The Credit Crunch – It Is Real!
Many advisers are saying right now that to take on a new client is not worth the cost? The risks and costs
In addition to that, on the finance side loans are going to be and are already harder to get, with a recent survey suggesting mortgage rejections have increased by more than 1300%.
So what does this mean for you? Well with refinancing rejections up significantly as banks rattled by the royal commission drastically tighten borrowing rules. In short, it means your stuck with your current lender!
Loan sizes are being slashed by 30 per cent, trapping many financially stressed customers including some who have been slugged with “out of cycle” interest rate rises. House hunters are also being hit by the credit crunch, with dramatic implications for property markets. The crunch stems from two big shifts in the way banks judge borrowers.

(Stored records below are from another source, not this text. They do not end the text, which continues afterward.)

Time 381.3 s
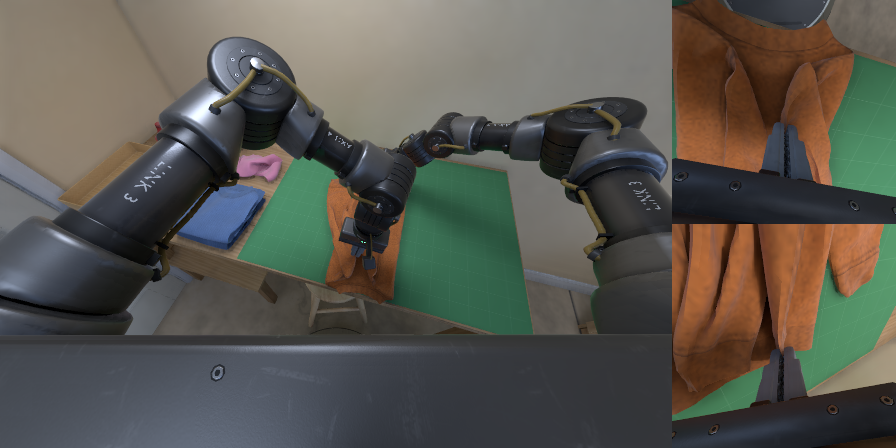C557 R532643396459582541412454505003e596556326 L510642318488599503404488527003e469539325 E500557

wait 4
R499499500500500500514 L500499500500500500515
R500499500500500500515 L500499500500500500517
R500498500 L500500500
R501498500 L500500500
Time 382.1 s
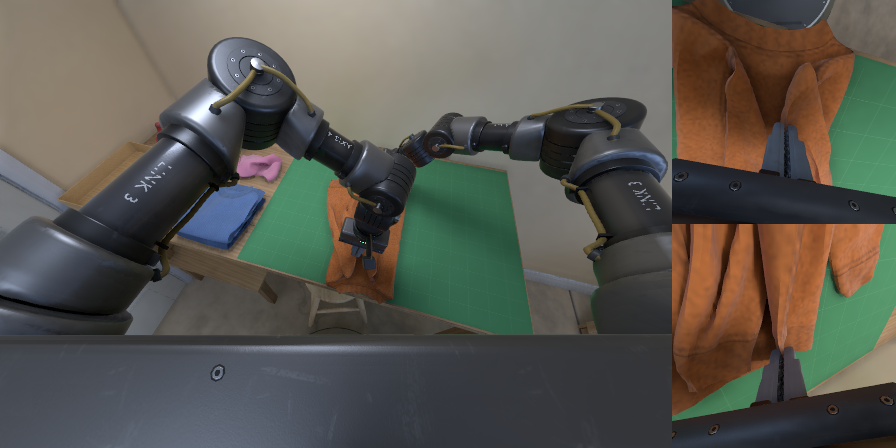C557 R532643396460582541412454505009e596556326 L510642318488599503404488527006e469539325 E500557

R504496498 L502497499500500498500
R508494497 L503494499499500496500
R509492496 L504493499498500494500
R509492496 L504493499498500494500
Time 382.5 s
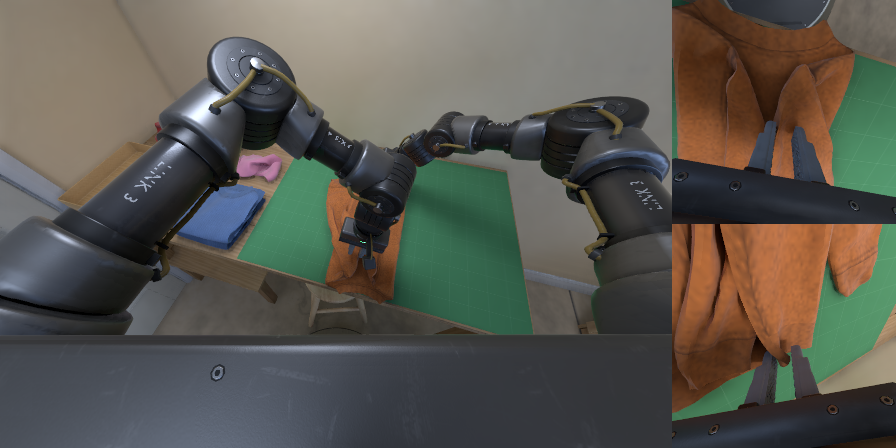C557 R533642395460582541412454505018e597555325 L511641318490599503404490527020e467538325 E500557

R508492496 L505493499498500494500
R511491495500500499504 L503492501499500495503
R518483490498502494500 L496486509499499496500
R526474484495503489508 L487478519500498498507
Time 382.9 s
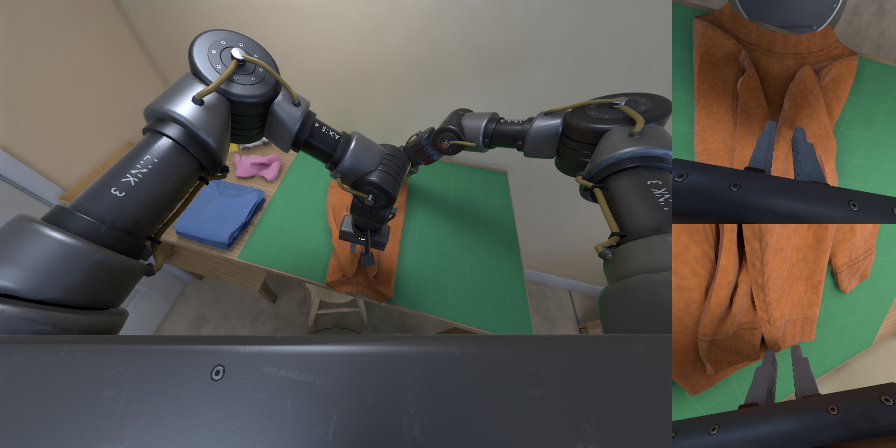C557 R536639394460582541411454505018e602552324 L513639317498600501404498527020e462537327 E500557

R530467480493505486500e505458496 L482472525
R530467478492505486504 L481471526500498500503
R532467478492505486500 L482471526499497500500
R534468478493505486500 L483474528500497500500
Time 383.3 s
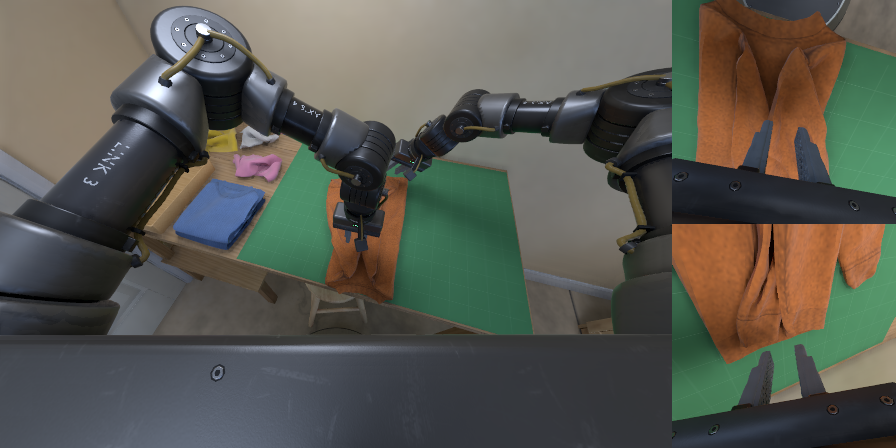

Expense estimates have been raised substantially — the minimum outgoings for an average household are now assumed to be a third higher, according to bank analysts UBS.

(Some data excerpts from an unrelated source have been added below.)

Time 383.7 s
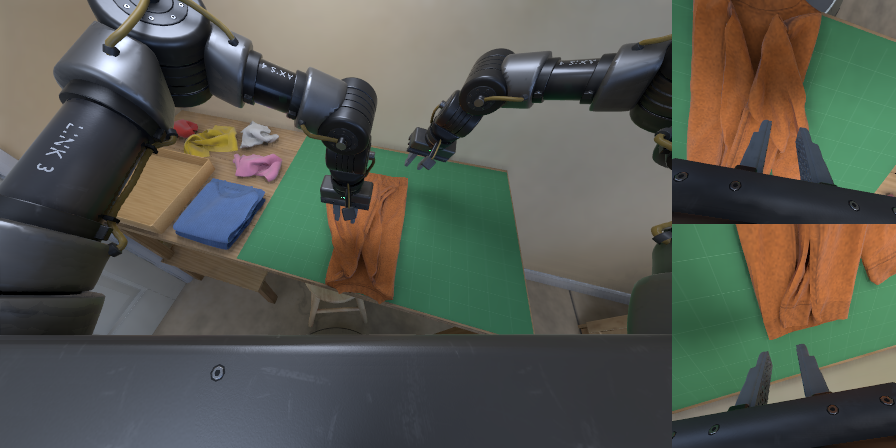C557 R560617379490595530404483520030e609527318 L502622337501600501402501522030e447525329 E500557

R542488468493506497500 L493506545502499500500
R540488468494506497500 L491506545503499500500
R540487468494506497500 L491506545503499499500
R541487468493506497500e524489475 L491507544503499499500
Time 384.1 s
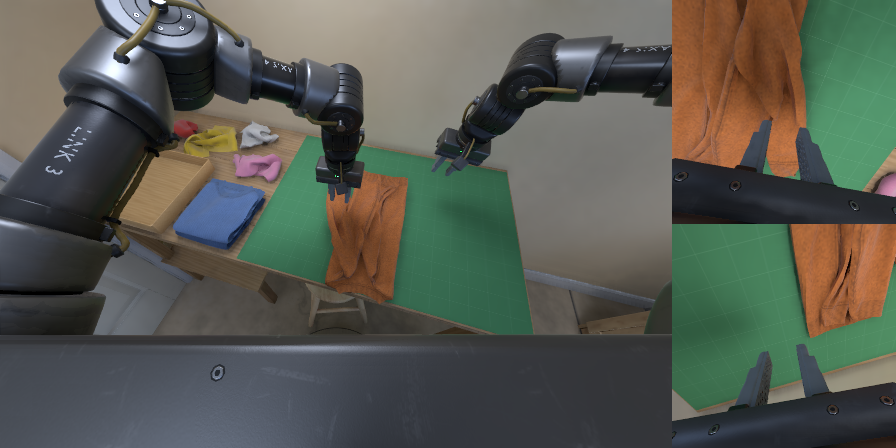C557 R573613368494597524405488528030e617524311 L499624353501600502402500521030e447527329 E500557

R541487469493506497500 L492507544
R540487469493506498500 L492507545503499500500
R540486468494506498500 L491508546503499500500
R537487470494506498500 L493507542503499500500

On top of this, granular cost breakdowns must be provided. After the royal commission revealed in March that expense checks were so lax as to be borderline illegal, new tests have been imposed requiring in some cases detail of weekly, fortnightly, monthly, quarterly and annual spending in as many as 37 categories from alcohol and haircare to shoes and pets, as well as doctor visits.
As a result, we think that now four in 10 households would now have difficulty refinancing. That means you are basically a prisoner in the loan you’ve currently got. This is based on our 52,000 household surveys plus data from a range of official sources. We estimate that 31,000 households’ refinance applications were rejected in July versus 2,300 in August last year.